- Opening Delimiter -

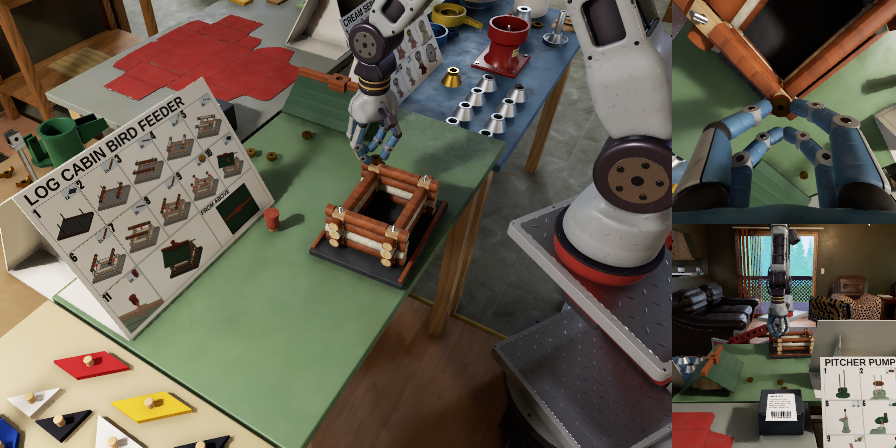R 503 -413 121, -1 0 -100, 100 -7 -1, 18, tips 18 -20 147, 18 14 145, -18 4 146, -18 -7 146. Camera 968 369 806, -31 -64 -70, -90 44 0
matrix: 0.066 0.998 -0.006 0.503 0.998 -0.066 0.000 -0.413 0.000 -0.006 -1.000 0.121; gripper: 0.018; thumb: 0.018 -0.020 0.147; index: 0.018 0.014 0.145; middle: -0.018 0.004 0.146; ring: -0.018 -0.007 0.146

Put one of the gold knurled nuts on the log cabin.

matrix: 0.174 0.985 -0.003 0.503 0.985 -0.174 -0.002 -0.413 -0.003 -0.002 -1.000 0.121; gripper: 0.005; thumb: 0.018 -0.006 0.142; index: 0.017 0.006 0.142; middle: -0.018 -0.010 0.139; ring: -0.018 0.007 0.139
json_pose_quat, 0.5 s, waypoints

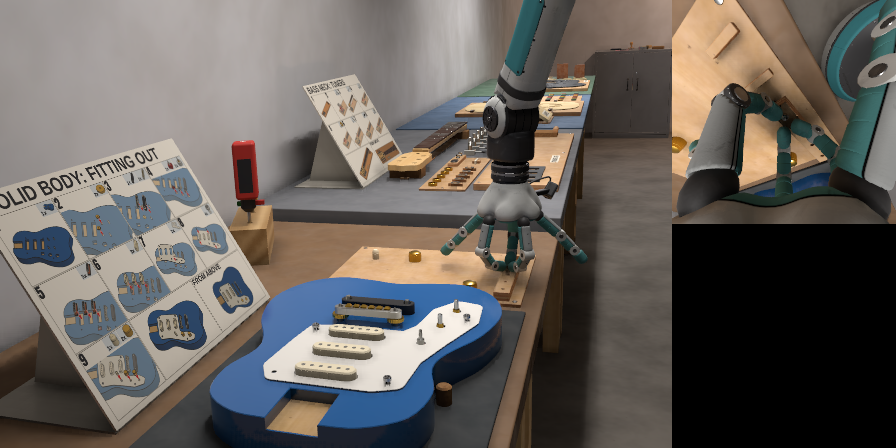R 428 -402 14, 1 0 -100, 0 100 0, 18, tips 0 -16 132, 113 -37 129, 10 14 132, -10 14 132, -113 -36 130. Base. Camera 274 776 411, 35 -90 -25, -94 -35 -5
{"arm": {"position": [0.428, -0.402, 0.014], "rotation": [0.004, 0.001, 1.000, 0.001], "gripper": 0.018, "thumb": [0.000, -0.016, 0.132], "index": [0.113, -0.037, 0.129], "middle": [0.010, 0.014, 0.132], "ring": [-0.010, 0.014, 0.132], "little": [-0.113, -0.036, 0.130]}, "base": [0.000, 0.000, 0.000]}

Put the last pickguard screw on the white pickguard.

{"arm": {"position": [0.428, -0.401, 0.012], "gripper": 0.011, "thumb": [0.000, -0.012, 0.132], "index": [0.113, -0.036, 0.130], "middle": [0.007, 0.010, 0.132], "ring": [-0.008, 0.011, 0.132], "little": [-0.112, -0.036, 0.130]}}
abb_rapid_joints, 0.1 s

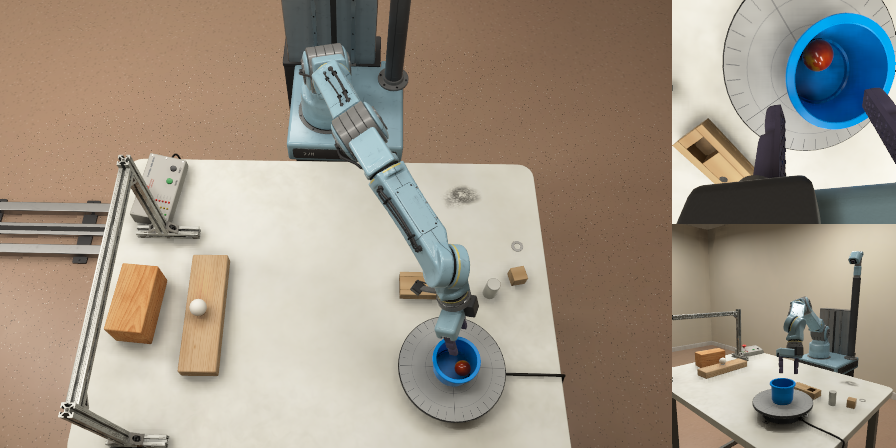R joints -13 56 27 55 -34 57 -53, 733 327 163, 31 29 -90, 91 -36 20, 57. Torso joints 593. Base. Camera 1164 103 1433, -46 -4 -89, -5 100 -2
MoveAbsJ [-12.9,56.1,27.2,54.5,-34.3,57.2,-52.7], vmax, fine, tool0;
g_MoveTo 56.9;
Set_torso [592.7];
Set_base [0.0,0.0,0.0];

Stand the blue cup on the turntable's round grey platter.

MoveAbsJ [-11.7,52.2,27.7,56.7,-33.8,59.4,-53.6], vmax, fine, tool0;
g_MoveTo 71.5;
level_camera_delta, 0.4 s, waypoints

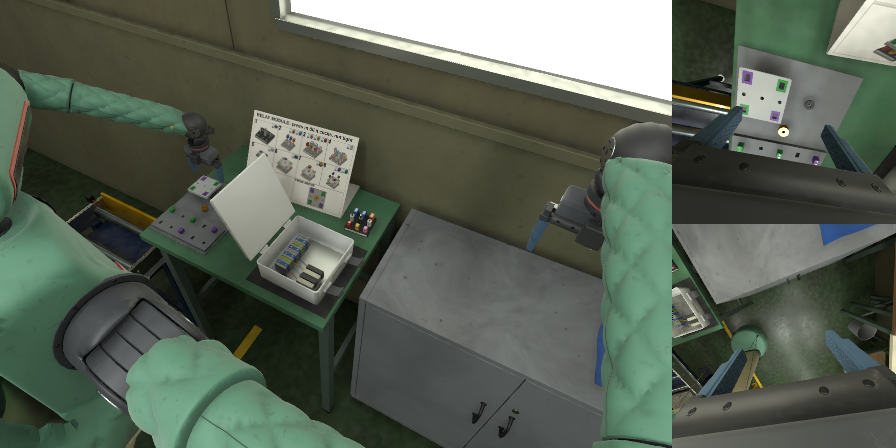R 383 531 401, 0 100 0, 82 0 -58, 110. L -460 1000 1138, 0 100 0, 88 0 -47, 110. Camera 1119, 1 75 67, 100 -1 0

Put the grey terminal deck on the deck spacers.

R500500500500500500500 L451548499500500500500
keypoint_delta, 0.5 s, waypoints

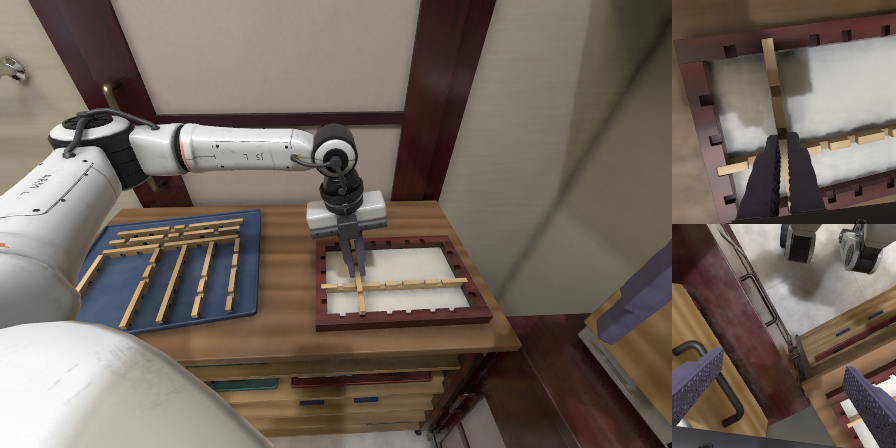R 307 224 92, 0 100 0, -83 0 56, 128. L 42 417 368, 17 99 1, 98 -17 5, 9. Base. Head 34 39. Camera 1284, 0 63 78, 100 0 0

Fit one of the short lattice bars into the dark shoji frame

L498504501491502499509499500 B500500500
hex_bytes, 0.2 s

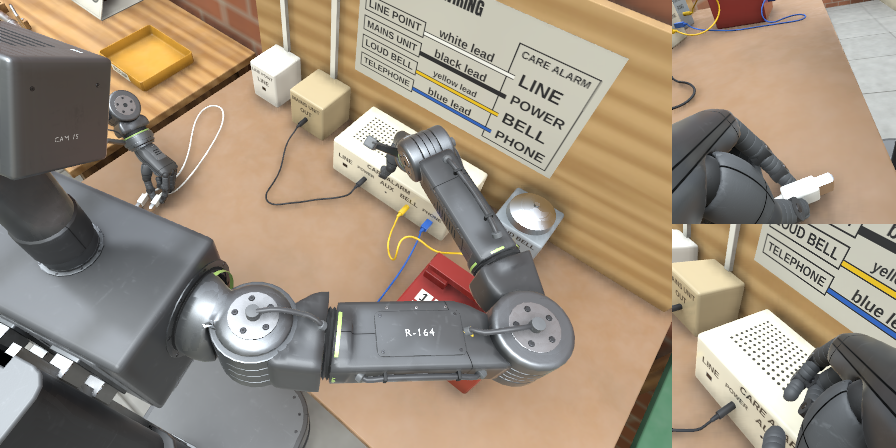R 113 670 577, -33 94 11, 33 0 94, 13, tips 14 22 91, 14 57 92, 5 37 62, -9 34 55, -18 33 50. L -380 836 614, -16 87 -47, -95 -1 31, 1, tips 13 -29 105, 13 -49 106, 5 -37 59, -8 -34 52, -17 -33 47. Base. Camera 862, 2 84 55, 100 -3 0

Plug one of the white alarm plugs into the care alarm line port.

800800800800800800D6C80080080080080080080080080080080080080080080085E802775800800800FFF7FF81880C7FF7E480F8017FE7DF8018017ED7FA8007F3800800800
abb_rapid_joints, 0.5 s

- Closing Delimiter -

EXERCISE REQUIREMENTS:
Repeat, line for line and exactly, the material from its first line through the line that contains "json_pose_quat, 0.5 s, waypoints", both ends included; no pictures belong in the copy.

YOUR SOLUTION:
R 503 -413 121, -1 0 -100, 100 -7 -1, 18, tips 18 -20 147, 18 14 145, -18 4 146, -18 -7 146. Camera 968 369 806, -31 -64 -70, -90 44 0
matrix: 0.066 0.998 -0.006 0.503 0.998 -0.066 0.000 -0.413 0.000 -0.006 -1.000 0.121; gripper: 0.018; thumb: 0.018 -0.020 0.147; index: 0.018 0.014 0.145; middle: -0.018 0.004 0.146; ring: -0.018 -0.007 0.146

Put one of the gold knurled nuts on the log cabin.

matrix: 0.174 0.985 -0.003 0.503 0.985 -0.174 -0.002 -0.413 -0.003 -0.002 -1.000 0.121; gripper: 0.005; thumb: 0.018 -0.006 0.142; index: 0.017 0.006 0.142; middle: -0.018 -0.010 0.139; ring: -0.018 0.007 0.139
json_pose_quat, 0.5 s, waypoints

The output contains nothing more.